GOP critics have long accused Biden of appeasing the Islamic Republic and see recent events as the result. “The only answer to these attacks must be devastating military retaliation against Iran’s terrorist forces, both in Iran and across the Middle East. Anything less will confirm Joe Biden as a coward unworthy of being commander-in-chief,” said Arkansas Sen. Tom Cotton.
Haley called on Biden to directly take aim at the IRGC leadership. “Find one or two of them that are making the decisions. It will chill all of them when you do that,” the former US ambassador to the United Nations said on Newsmax.
The rationale for attacking Iran would be that incremental and calibrated attacks on Iranian proxies haven’t worked and that Iran is a mortal threat to the United States and its allies and could only be deterred by direct military action. Still, the lesson from Trump’s assassination of Iranian intelligence chef Qasem Soleimani in 2020 is that it didn’t prevent Iran from expanding its regional threat. Indeed the network of proxies threatening the US and its allies were the brainchild of Soleimani. And Trump didn’t dare to strike him inside Iran. The attack took place in Baghdad.
There’s no sign the US will attack Iranian soil. The White House’s top national security spokesman John Kirby told reporters repeatedly on Monday the US has no interest in a war with Iran or its clerical regime.
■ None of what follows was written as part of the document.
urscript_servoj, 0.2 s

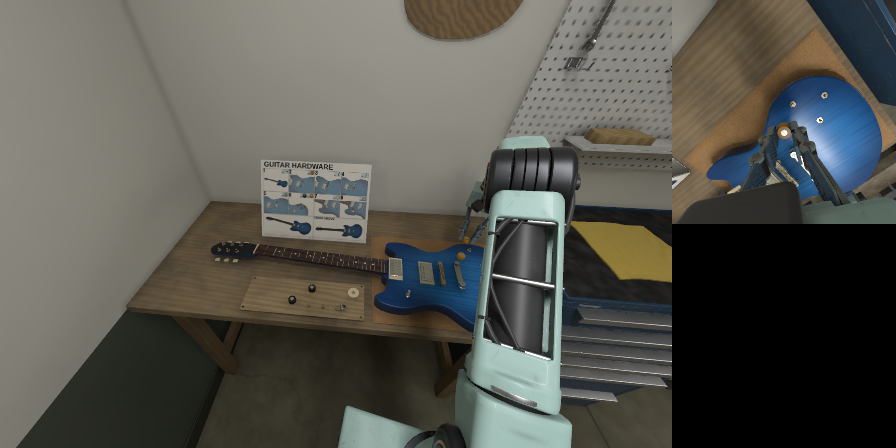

And the consequences of American strikes on Iran would likely be so escalatory — probably unleashing Tehran proxies like Hezbollah with full bore attacks on Israeli and US interests and a consequential major US-Iran war — that it’s an unthinkable possibility. It’s easy for Republicans – especially those like Haley, whose path to the White House looks dim — to advise hitting Iran. It’s Biden who will be responsible for the fallout. And on a purely strategic level, risking a major Middle East war that could cause massive US casualties to avenge the deaths of three soldiers, as terrible as their deaths are, would not represent a sound equation.
While Beltway pundits speculated about sinking Iran’s navy or targeting its leadership, the most likely outcome is a range of punishing attacks against the capabilities of its proxies on a scale not yet seen.
But Biden still must wrestle with this unanswerable question: How does he assert US power in a widening regional war in a way that doesn’t make the conflict even more dangerous, expansive and likely to careen out of control?